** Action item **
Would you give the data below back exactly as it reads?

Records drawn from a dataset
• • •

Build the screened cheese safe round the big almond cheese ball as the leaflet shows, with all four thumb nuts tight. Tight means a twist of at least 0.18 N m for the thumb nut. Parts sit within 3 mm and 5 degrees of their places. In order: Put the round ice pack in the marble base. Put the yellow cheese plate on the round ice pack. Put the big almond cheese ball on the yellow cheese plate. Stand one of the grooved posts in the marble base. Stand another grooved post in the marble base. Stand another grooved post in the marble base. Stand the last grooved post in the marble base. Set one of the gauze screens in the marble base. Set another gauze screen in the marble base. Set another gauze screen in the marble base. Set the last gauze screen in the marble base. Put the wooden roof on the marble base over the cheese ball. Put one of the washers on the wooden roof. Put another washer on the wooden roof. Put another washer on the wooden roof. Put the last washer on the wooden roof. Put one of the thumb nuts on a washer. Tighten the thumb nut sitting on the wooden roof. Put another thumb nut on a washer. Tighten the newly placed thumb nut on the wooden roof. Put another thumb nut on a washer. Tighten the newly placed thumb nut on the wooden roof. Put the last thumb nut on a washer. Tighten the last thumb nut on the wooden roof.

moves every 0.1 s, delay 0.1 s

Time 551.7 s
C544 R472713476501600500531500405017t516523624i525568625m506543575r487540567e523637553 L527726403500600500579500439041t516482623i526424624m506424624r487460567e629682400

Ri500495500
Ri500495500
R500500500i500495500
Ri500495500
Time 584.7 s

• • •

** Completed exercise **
Build the screened cheese safe round the big almond cheese ball as the leaflet shows, with all four thumb nuts tight. Tight means a twist of at least 0.18 N m for the thumb nut. Parts sit within 3 mm and 5 degrees of their places. In order: Put the round ice pack in the marble base. Put the yellow cheese plate on the round ice pack. Put the big almond cheese ball on the yellow cheese plate. Stand one of the grooved posts in the marble base. Stand another grooved post in the marble base. Stand another grooved post in the marble base. Stand the last grooved post in the marble base. Set one of the gauze screens in the marble base. Set another gauze screen in the marble base. Set another gauze screen in the marble base. Set the last gauze screen in the marble base. Put the wooden roof on the marble base over the cheese ball. Put one of the washers on the wooden roof. Put another washer on the wooden roof. Put another washer on the wooden roof. Put the last washer on the wooden roof. Put one of the thumb nuts on a washer. Tighten the thumb nut sitting on the wooden roof. Put another thumb nut on a washer. Tighten the newly placed thumb nut on the wooden roof. Put another thumb nut on a washer. Tighten the newly placed thumb nut on the wooden roof. Put the last thumb nut on a washer. Tighten the last thumb nut on the wooden roof.

moves every 0.1 s, delay 0.1 s

Time 551.7 s
C544 R472713476501600500531500405017t516523624i525568625m506543575r487540567e523637553 L527726403500600500579500439041t516482623i526424624m506424624r487460567e629682400

Ri500495500
Ri500495500
R500500500i500495500
Ri500495500
Time 584.7 s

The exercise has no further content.